In other areas of energy policy, the Victorian and Queensland governments have set ambitious renewable energy targets over the next 15 years and elsewhere the construction of additional interconnectors continues to be considered by two states. South Australia is proposing to spend $500,000 towards a feasibility study to explore options for greater energy interconnection with the Eastern states, while Warwick Smith has released a preliminary feasibility report regarding a second interconnector between Tasmania and Victoria. Below is a closer look at what’s been happening by jurisdiction.
The Victorian Government has set ambitious renewable energy targets. Twenty per cent of electricity generated in the state will come from renewable energy by 2020, rising to 40 per cent by 2025. The targets and a proposal (the details of which have yet to be released or consulted on) to meet them via an auction scheme form a part of Victoria’s Renewable Energy Action Plan which is expected to be released later this year[ii].
For Victoria to reach the 2025 target it would need to construct up to 5,400 MW of new large-scale renewable capacity across the state. If this new large-scale renewable capacity was to be wind, Victoria would need to build more wind than has been built to date across the National Electricity Market.
Figure 1: Wind capacity in the NEM and the expected additional wind capacity for a Victorian 2025 target (MW)[iii]
The state’s Essential Services Commission (ESC) continues to carry out an inquiry into the “true value” of distributed generation. The Inquiry involves two separate stages. The first is looking at the energy value of distributed generation, while the second is looking at the network value. Both are looking at the economic, social and environmental benefits that arise from distributed generation.
The network value of distributed generation inquiry stage 2 discussion paper was released last month[iv]. The paper is seeking feedback on both the framework itself, and a range of questions that the ESC need to be answered in order to:
Regarding the Victorian distribution network tariff structure, the distributors were required to submit revised Tariff Structure Statement proposals by 29 April 2016. The AER will make final determinations on the revised Tariff Structure Statements by 29 July 2016.
New South Wales
In March 2016, the NSW Government released a package of legislative amendments, which was passed in Parliament. The amendments support a voluntary, market-led rollout of advanced meters in NSW. The amendments also include provisions to support the market transition to a competitive metering framework and support new national metering arrangements that are expected to come into effect on 1 December 2017. The NSW Department of Industry’s Code for the safe installation of direct-connected whole current electricity metering was also released this month[v].
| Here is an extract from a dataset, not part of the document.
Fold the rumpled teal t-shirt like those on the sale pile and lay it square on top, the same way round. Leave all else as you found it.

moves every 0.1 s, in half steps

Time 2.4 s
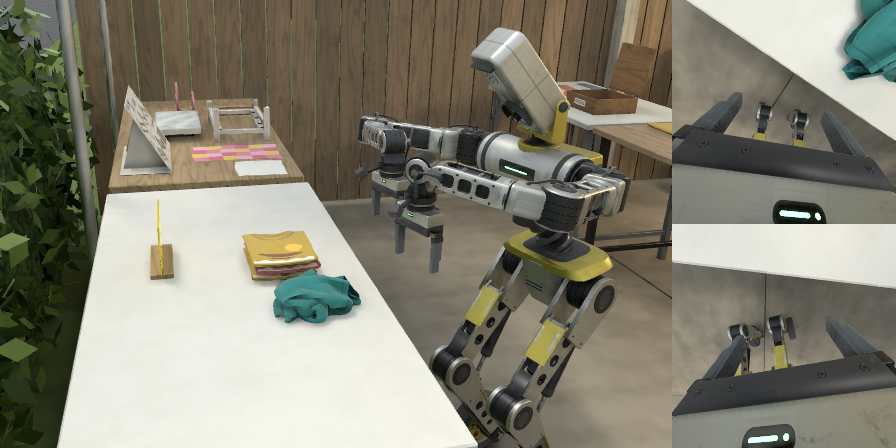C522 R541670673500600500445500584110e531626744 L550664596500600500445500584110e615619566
The Independent Pricing and Regulatory Tribunal (IPART) last month released a Fact Sheet and Final Determination for the 2016 review of solar feed-in tariffs[vi]. The final decision is that the retailer contribution will be 6.1 cents per kilowatt hour from 1 July 2016 to 31 December 2016 paid to customers in the NSW Solar Bonus Scheme. For customers who are not part of the NSW Solar Bonus Scheme, the solar feed-tariff benchmark will be 5.5 – 7.2 cents per kilowatt hour in 2016-17.
The NSW Government will deregulate retail gas prices from 1 July 2017 if certain conditions are met. The conditions include an increase in the level of competitive offers available to customers in regional NSW.
Deregulation of retail electricity prices in South East Queensland (SEQ) commenced on 1 July 2016. The Queensland Government has mechanisms in place to ensure vulnerable customers are protected in the deregulated electricity market, with the Queensland Competition Authority (QCA) expected to monitor the market to ensure it remains competitive. The QCA will produce an annual report so customers and stakeholders can track the progress of deregulation over time.
The QCA also released its draft determination for regulated retail electricity prices for 2016–17. The regulated electricity prices set by the QCA apply in regional Queensland from 1 July. The Queensland Government is also considering how competition in regional Queensland can be improved.
The Queensland Productivity Commission (QPC) undertook an inquiry into Solar Feed-in Pricing in Queensland[vii]. The QPC delivered the Final Report to the Queensland Government on 20 June 2016. The Treasurer must provide the QPC with a written response within six months of receiving it.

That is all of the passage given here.